I recently have been playing around with CUDA, and was hoping to try out the unified memory model. I tried playing with sample code, and strangely, when launching the kernel, no values seemed to be updating. Modifying unified data from the host works fine, yet kernels launched simply won't modify the unified data.

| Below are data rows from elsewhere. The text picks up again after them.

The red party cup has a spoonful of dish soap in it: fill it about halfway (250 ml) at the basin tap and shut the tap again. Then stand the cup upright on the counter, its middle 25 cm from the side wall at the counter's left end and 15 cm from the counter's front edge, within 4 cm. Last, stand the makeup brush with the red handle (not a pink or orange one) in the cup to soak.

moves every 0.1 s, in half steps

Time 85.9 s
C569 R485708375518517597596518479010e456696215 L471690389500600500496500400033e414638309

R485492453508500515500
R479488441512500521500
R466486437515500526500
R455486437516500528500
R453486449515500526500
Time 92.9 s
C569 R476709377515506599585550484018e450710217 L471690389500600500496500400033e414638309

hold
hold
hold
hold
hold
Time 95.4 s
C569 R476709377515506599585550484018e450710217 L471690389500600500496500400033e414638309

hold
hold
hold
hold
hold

My card is a GTX 770 with 4GB of memory. I'm running Arch Linux, kernel 3.14-2, using GCC 4.8 to compile my samples. I'm setting the compute arch to sm_30, and activative -m64 flag
Here's one sample that I was playing with. X[0] and X[1] always evaluate to 0, even when the kernel launches.
#include<stdio.h>
#include <cuda.h>
__global__ void kernel(int* x){
x[threadIdx.x] = 2;
}
int main(){
int* x;
cudaMallocManaged(&x, sizeof(int) * 2);
cudaError_t error = cudaGetLastError();
printf("%s\n", error);
x[0] = 0;
x[1] = 0;
kernel<<<1, 2>>>(x);
cudaDeviceSynchronize();
printf("result = %d\n", x[1]);
cudaFree(x);
return 0;
}
Another sample is this:
__global__ void adjacency_map_init_gpu(adjacency_map_t* map){
int row = threadIdx.y + blockIdx.y * blockDim.y;
int col = threadIdx.x + blockIdx.x * blockDim.x;
int i = row * map->width + col;
max(i, 0);
min(i, map->width * map->height);
map->connections[i] = 0;
}
__global__ void adjacency_map_connect_gpu(edge_t* edges, int num_edges, adjacency_map_t* map){
int i = threadIdx.x + (((gridDim.x * blockIdx.y) + blockIdx.x)*blockDim.x);
max(i, 0);
min(i, num_edges);
int n_start = edges[i].n_start;
int n_end = edges[i].n_end;
int map_index = n_start * map->width + n_end;
map->connections[map_index] = 1;
printf("%d new value: %d\n", map_index, map->connections[map_index]);
}
adjacency_map_t* adjacency_map_init(int num_nodes, edge_t* edges, int num_edges){
adjacency_map_t *map;// = (adjacency_map_t*)malloc(sizeof(adjacency_map_t));
cudaMallocManaged(&map, sizeof(adjacency_map_t));
cudaMallocManaged(&(map->connections), num_nodes * num_nodes * sizeof(int));
//map->connections = (int*)malloc(sizeof(int) * num_nodes * num_nodes);
map->width = num_nodes;
map->height = num_nodes;
map->stride = 0;
//GPU stuff
// adjacency_map_t *d_map;
// int* d_connections;
// cudaMalloc((void**) &d_map, sizeof(adjacency_map_t));
// cudaMalloc((void**) &d_connections, num_nodes * num_nodes * sizeof(int));
// cudaMemcpy(d_map, map, sizeof(adjacency_map_t), cudaMemcpyHostToDevice);
// cudaMemcpy(d_connections, map->connections, num_nodes * num_nodes, cudaMemcpyHostToDevice);
//cudaMemcpy(&(d_map->connections), &d_connections, sizeof(int*), cudaMemcpyHostToDevice);
// edge_t* d_edges;
// cudaMalloc((void**) &d_edges, num_edges * sizeof(edge_t));
// cudaMemcpy(d_edges, edges, num_edges * sizeof(edge_t), cudaMemcpyHostToDevice);
adjacency_map_init_gpu<<<1, 3>>>(map);
cudaDeviceSynchronize();
//adjacency_map_connect_gpu<<<1, 3>>>(edges, num_edges, map);
cudaDeviceSynchronize();
// cudaMemcpy(map, d_map, sizeof(adjacency_map_t), cudaMemcpyDeviceToHost);
//Synchronize everything
// cudaFree(map);
// cudaFree(edges);
return map;
}
Basically, I can access all the elements in the original structure on the host for the second snippet of code. Once I try to launch a kernel function, however, the pointer becomes inaccessible (at least, tested from gdb), and the entire object's data is inaccessible. The only portion of the edges and the map pointer I can still see after the first kernel launch are their respective locations.
Any help would be greatly appreciated! Thanks so much!